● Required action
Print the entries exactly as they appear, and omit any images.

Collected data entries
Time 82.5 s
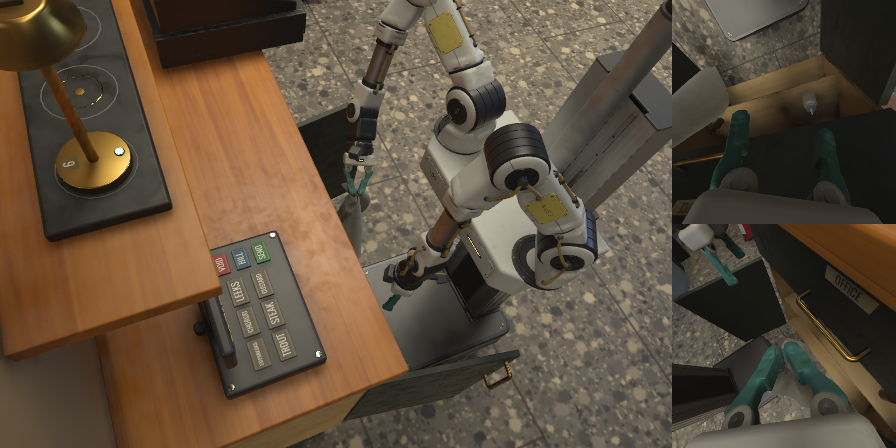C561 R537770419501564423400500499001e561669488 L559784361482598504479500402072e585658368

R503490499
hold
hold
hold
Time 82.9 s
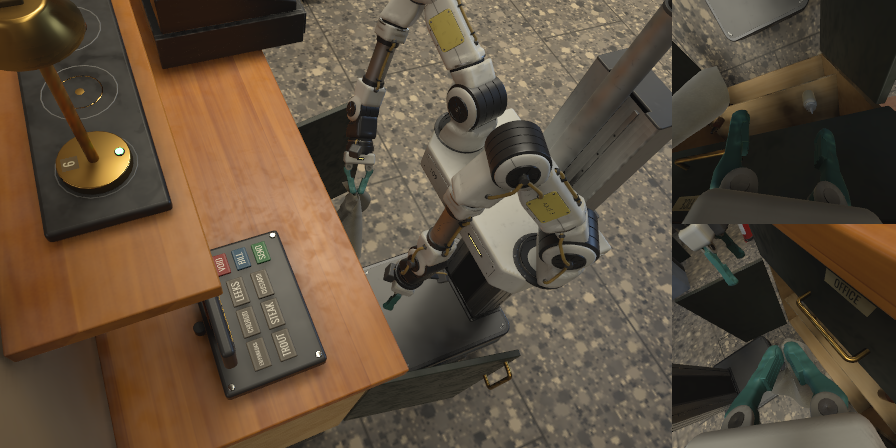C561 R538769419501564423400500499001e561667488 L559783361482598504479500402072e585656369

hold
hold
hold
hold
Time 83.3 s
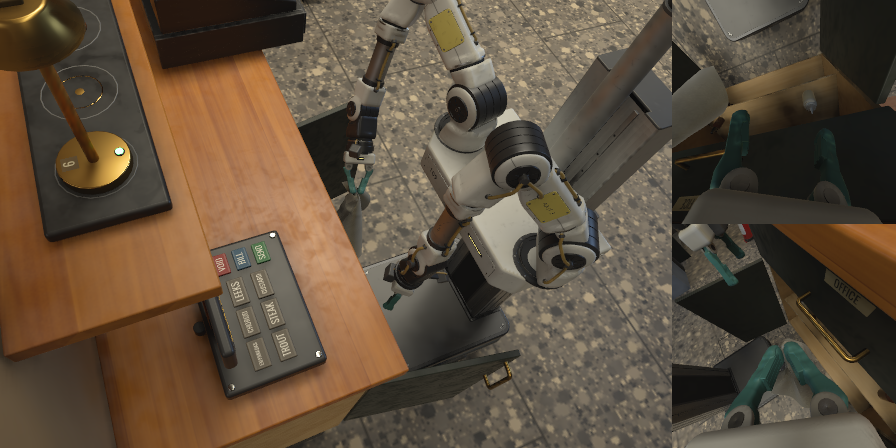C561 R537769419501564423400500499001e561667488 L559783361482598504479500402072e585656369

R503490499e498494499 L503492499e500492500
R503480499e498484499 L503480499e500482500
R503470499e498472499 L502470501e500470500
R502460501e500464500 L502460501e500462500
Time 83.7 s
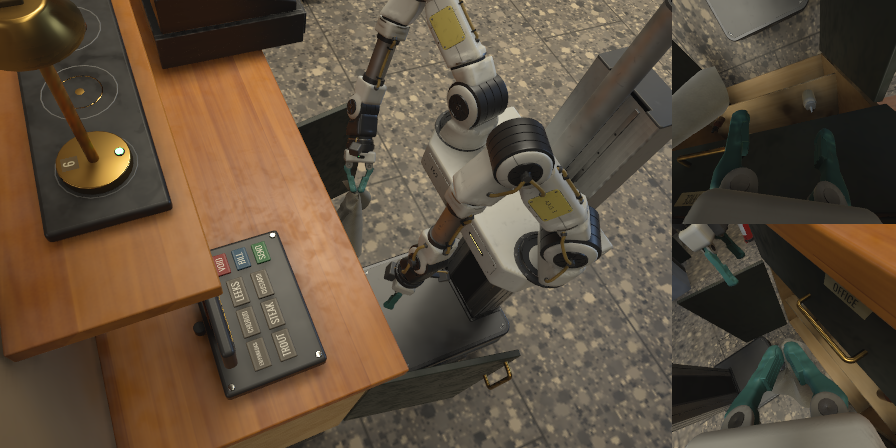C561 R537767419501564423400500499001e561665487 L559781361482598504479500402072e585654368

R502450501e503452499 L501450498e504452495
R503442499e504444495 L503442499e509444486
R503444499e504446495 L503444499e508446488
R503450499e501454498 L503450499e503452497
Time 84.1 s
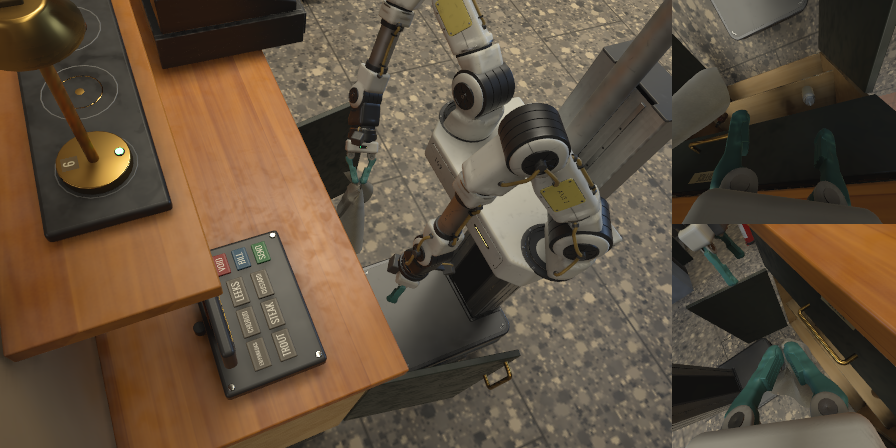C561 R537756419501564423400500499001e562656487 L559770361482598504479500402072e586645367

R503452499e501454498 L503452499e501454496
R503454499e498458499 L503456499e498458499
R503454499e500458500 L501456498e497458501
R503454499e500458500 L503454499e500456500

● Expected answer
Time 82.5 s
C561 R537770419501564423400500499001e561669488 L559784361482598504479500402072e585658368

R503490499
hold
hold
hold
Time 82.9 s
C561 R538769419501564423400500499001e561667488 L559783361482598504479500402072e585656369

hold
hold
hold
hold
Time 83.3 s
C561 R537769419501564423400500499001e561667488 L559783361482598504479500402072e585656369

R503490499e498494499 L503492499e500492500
R503480499e498484499 L503480499e500482500
R503470499e498472499 L502470501e500470500
R502460501e500464500 L502460501e500462500
Time 83.7 s
C561 R537767419501564423400500499001e561665487 L559781361482598504479500402072e585654368

R502450501e503452499 L501450498e504452495
R503442499e504444495 L503442499e509444486
R503444499e504446495 L503444499e508446488
R503450499e501454498 L503450499e503452497
Time 84.1 s
C561 R537756419501564423400500499001e562656487 L559770361482598504479500402072e586645367

R503452499e501454498 L503452499e501454496
R503454499e498458499 L503456499e498458499
R503454499e500458500 L501456498e497458501
R503454499e500458500 L503454499e500456500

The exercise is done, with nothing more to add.